Wasm coredump is especially useful for serverless environment where production binaries are stripped and/or have access to limited logging.

Implementation

Implement Wasm coredumps as specified by https://github.com/WebAssembly/tool-conventions/blob/main/Coredump.md. Note that the spec is early and subject to changes. Feedback very welcome!

cc @fitzgen

bjorn3 commented 1 year ago

Reading the linear memory after a crash is already possible. As for getting the locals and stack values, this is much more complicated. Wasmtime uses the Cranelift optimizing compiler, which can eliminate locals and stack values entirely and leaves those that remain at whichever location it likes. It did be necessary to somehow prevent optimizing locals away, at least for points where a trap could happen. There is debugger support for getting the location of locals and stack values which aren't optimized away to generate debuginfo, but I'm not sure if it is 100% accurate. By the way https://github.com/bytecodealliance/wasmtime/issues/5537 is somewhat relevant to this.

xtuc commented 1 year ago

I don't think Wasm coredump should prevent optimizations, given that ideally it's enabled by default.

It's not uncommon to see coredump in native environment with missing values because they were optimized away. They are usually not very helpful for debugging.

bjorn3 commented 1 year ago

The wasm coredump format doesn't seem to allow omitting values that are optimized away, but if it is allowed, then it should be possible to implement without too much changes to Cranelift. I think it would need some changes to the unwind table generation code to store the location of callee saved registers, but that will need to be done anyway for handling exceptions. After that I guess it would be a matter of telling Cranelift to generate debuginfo and then during a crash unwind the stack and record all preserved locals and stack values for every frame from Wasmtime.

xtuc commented 1 year ago

The wasm coredump format doesn't seem to allow omitting values that are optimized away

Correct, at the moment it doesn't. I'm going to add it, thanks for your input!

jameysharp commented 1 year ago

This is an area I haven't dug into much, but doesn't Cranelift's support for GC already support tracking the information we need for this? I think we would need to mark potentially-trapping instructions as "safe points" and then request stack maps from Cranelift. And my impression was that calls are already considered safe points. But this is all conjecture based on a CVE that I was peripherally paying attention to last year, so I could have it all wrong.

fitzgen commented 1 year ago

This is an area I haven't dug into much, but doesn't Cranelift's support for GC already support tracking the information we need for this? I think we would need to mark potentially-trapping instructions as "safe points" and then request stack maps from Cranelift. And my impression was that calls are already considered safe points. But this is all conjecture based on a CVE that I was peripherally paying attention to last year, so I could have it all wrong.
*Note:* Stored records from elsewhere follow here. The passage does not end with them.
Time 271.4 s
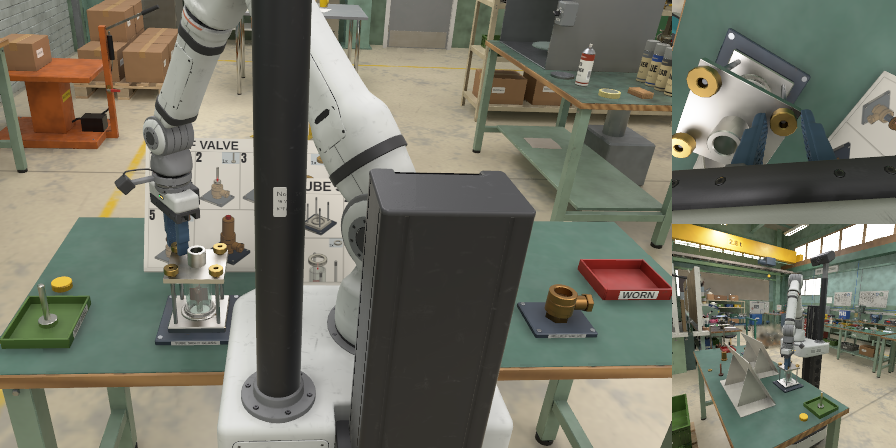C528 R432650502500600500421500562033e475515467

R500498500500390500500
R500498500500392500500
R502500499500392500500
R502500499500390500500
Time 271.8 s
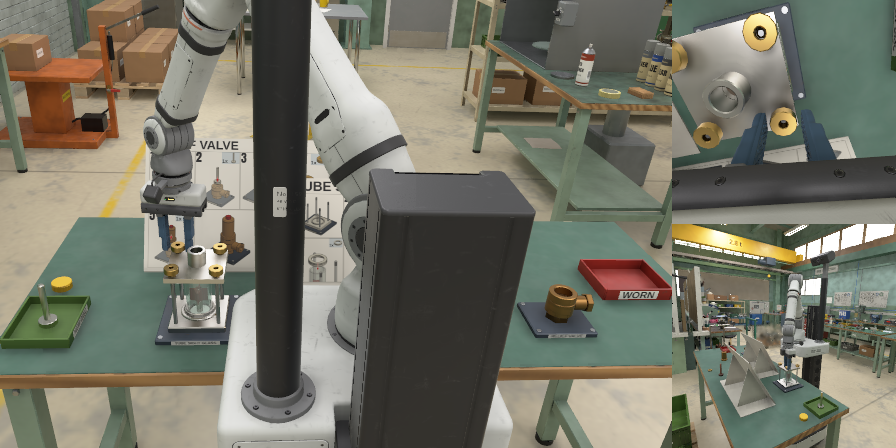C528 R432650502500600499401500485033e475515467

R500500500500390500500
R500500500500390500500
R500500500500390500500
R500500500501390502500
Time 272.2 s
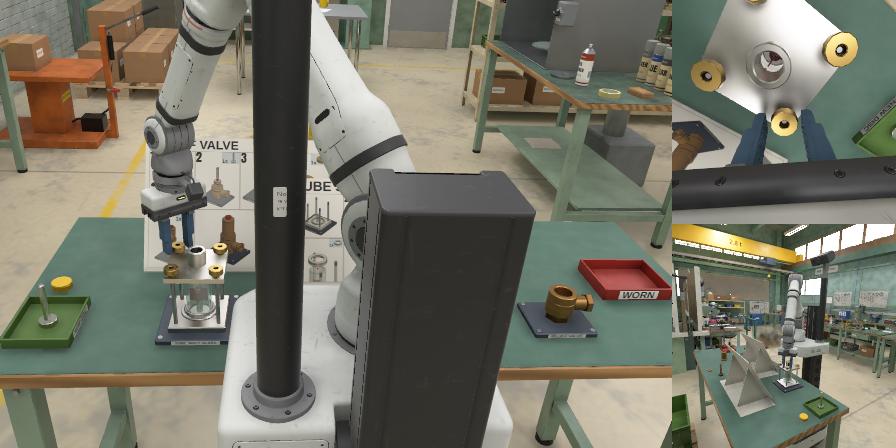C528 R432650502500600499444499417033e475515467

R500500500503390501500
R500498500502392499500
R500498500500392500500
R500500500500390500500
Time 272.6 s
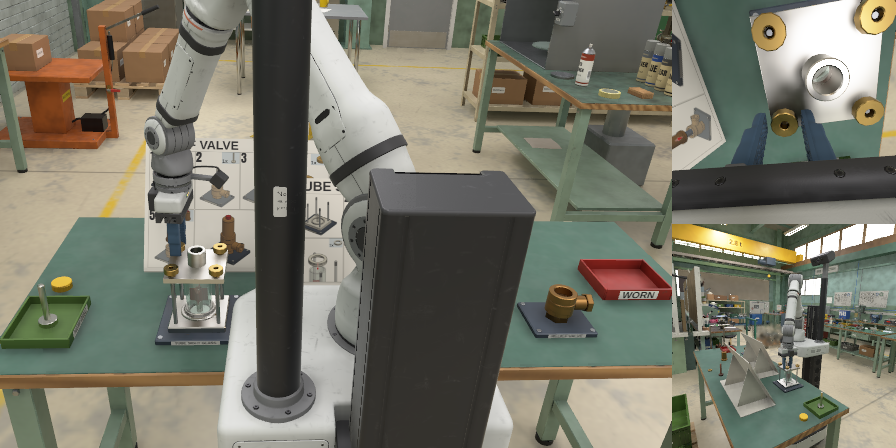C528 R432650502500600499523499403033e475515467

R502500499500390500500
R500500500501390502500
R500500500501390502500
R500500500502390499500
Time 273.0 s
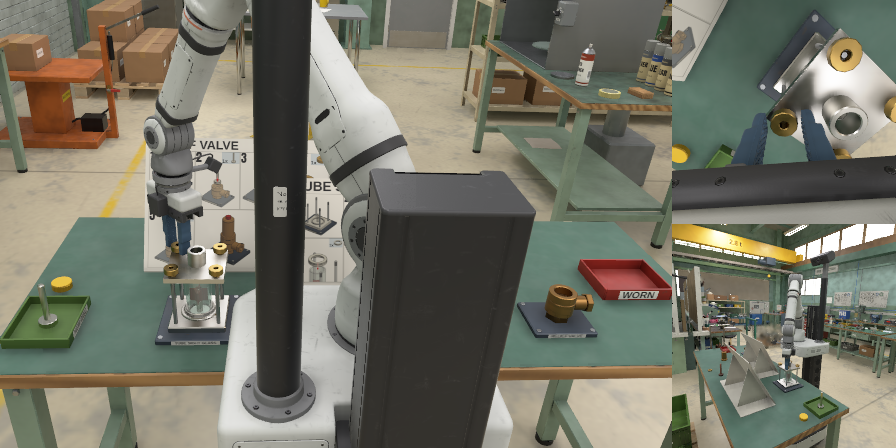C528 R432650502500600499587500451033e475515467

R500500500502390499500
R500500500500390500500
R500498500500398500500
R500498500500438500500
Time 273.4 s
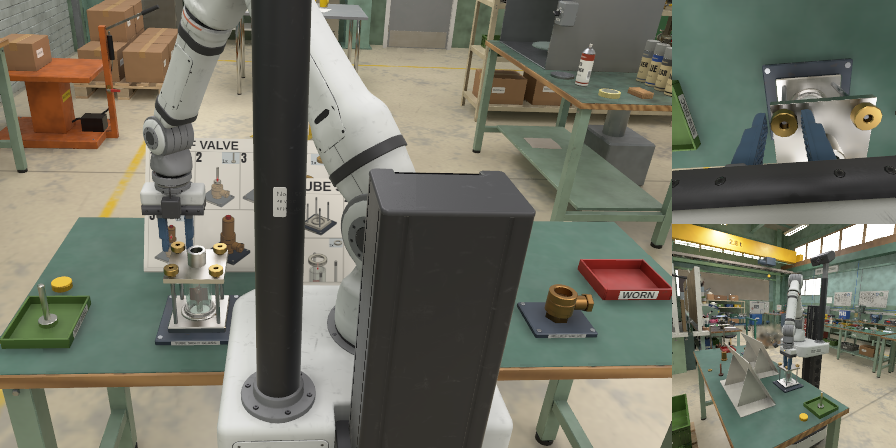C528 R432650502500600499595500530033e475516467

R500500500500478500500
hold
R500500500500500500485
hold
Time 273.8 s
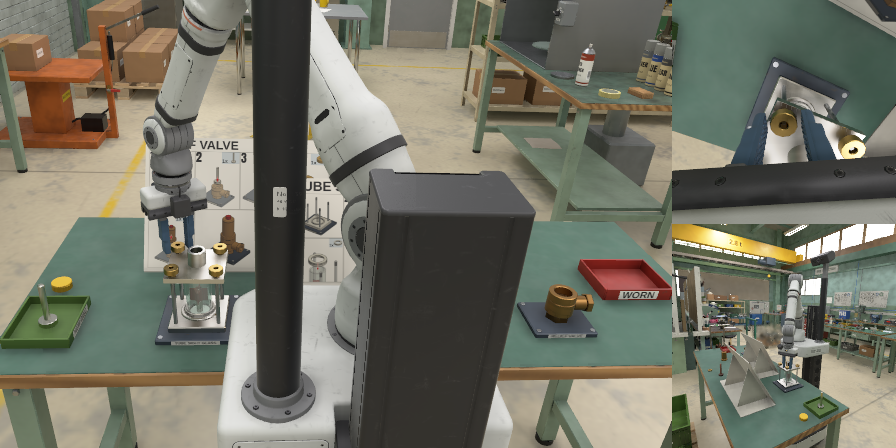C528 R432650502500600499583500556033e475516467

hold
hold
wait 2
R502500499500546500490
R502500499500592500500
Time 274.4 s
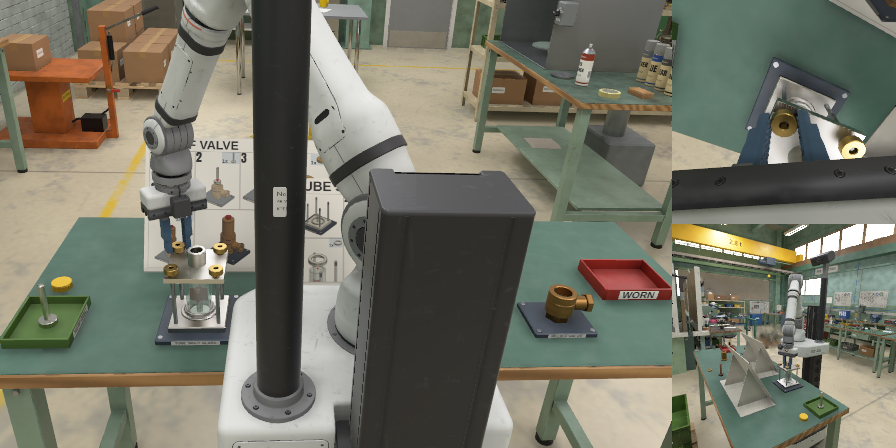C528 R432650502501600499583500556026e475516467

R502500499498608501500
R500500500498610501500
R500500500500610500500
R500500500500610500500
Stack maps only track reference values (r32/r64), and only say which stack slots have live references in them. They do not supply any kind of info to help tie that back to wasm locals or even clif SSA variables.
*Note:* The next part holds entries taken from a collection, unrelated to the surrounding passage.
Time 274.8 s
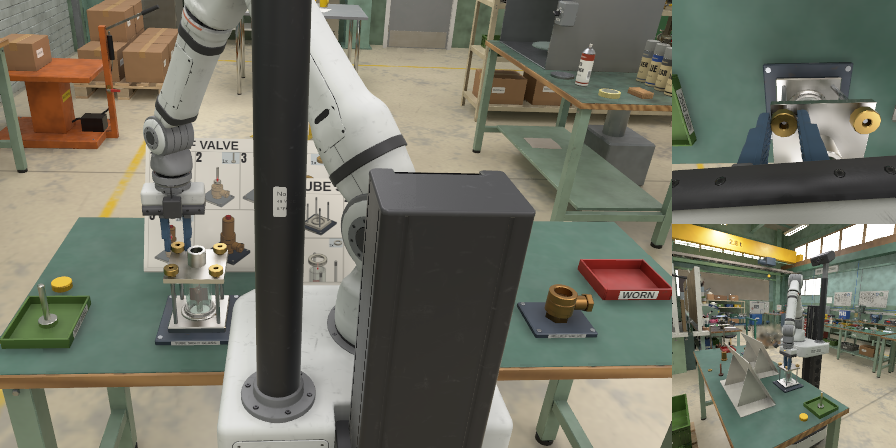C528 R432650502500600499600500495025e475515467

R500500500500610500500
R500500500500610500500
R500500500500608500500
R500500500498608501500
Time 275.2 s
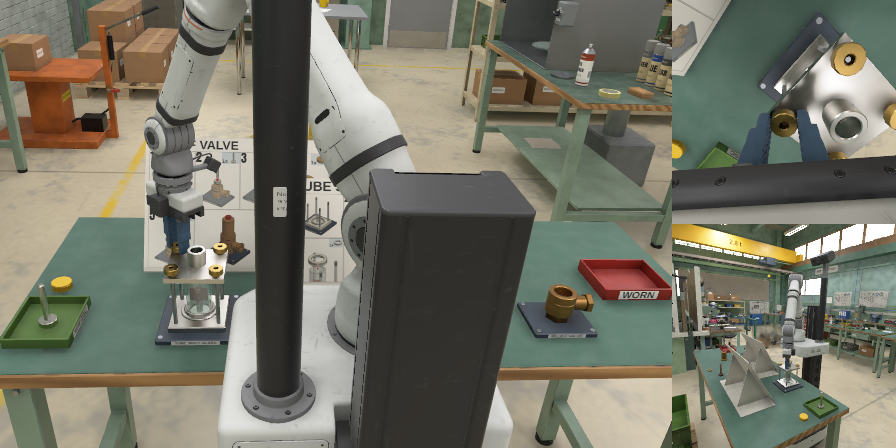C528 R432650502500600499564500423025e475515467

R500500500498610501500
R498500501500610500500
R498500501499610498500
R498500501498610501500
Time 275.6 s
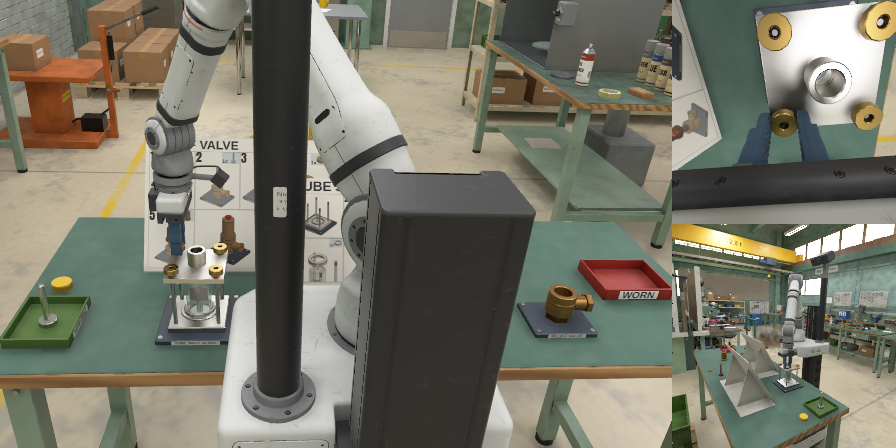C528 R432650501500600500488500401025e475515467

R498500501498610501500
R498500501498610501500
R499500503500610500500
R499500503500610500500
I don't think we would want to use stack maps for this stuff.

cfallin commented 1 year ago

On the flip-side, if you're proposing altering the generated code to assist debugging observability @jameysharp, there is a large design space that we haven't really explored. A relatively simple change would be to define a pseudoinstruction that takes all locals as inputs, with "any" constraints to regalloc (stack slot or register), and insert these wherever a crash could happen. This "state snapshot" instruction would then guarantee observability of all values, at the cost of hindering optimization.

This goes somewhat against the "don't alter what you're observing" principle that is common in debug infrastructure but I'll note that we do already have some hacks to keep important values alive (in this case, the vmctx, which makes all other wasm state reachable) for the whole function body.

There's also the "recovery instruction" approach, used in IonMonkey at least: whenever a value is optimized out, generate a side-sequence of instructions that can recompute it. That's a much larger compiler-infrastructure undertaking but in principle we could do it, if perfect debug observability were a goal.

xtuc commented 1 year ago

https://github.com/WebAssembly/tool-conventions/issues/198 has been closed. The coredump format now allows to mark local/stack values as missing.

xtuc commented 1 year ago

I made a change to add initial/basic coredump generation: https://github.com/bytecodealliance/wasmtime/pull/5868. Could you please have a look and let me know if this is the right direction? It uses WasmBacktrace for information about frames.

xtuc commented 1 year ago

Basic coredump generation has been merged (thanks!).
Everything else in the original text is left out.